Introduction to Permutation Feature Importance#
Permutation Feature Importance is a model-agnostic method, which means that it is not restricted to a certain model type, and it is a global method, which means that it only provides explanations for a full dataset, but not for individual samples. Permutation Feature Importance was introduced in 2001 by Breiman et al. for Random Forest models and extended to a model-agnostic version in 2018 by Fischer et al.
For a short video introduction to Permutation Feature Importance, click below:
To summarize, Permutation Feature Importance for a dataset of your choice works in the following way:
First, an already trained model predicts outputs and computes a performance measure for our dataset. This will serve as baseline performance.
Then, we carry out the following steps for each feature (potentially repeated multiple times):
We permute the features value across the dataset, essentially messing up any connection between the label and this feature.
We predict outputs and compute the performance measure based on our dataset with the permuted feature.
We compare the performance measure with the baseline performance.
We use the difference between baseline performance and permuted performance as an indicator of the importance of the feature.

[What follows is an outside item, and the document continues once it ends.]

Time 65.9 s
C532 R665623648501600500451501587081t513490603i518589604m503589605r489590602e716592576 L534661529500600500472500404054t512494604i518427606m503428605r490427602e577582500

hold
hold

If both performances are similar, the permuted feature did not lead to a decrease in model performance, indicating that the model did not rely heavily on the feature, hence assigning low importance. On the other hand, if the performance of the data with the permuted feature is much worse than the baseline performance, this shows that the model highly depended on the feature to produce good scores.
References#
Permutation Feature Importance for Random Forests: Breiman, L. Random forests. Machine learning. 2001.
Model Agnostic Permutation Feature Importance: Fisher, A., Rudin, C., & Dominici, F. All models are wrong, but many are useful: Learning a variable’s importance by studying an entire class of prediction models simultaneously. Journal of Machine Learning Research. 2018.
XAI Book: Molnar, Christoph. Interpretable Machine Learning: A Guide for Making Black Box Models Explainable. Lulu.com. 2022.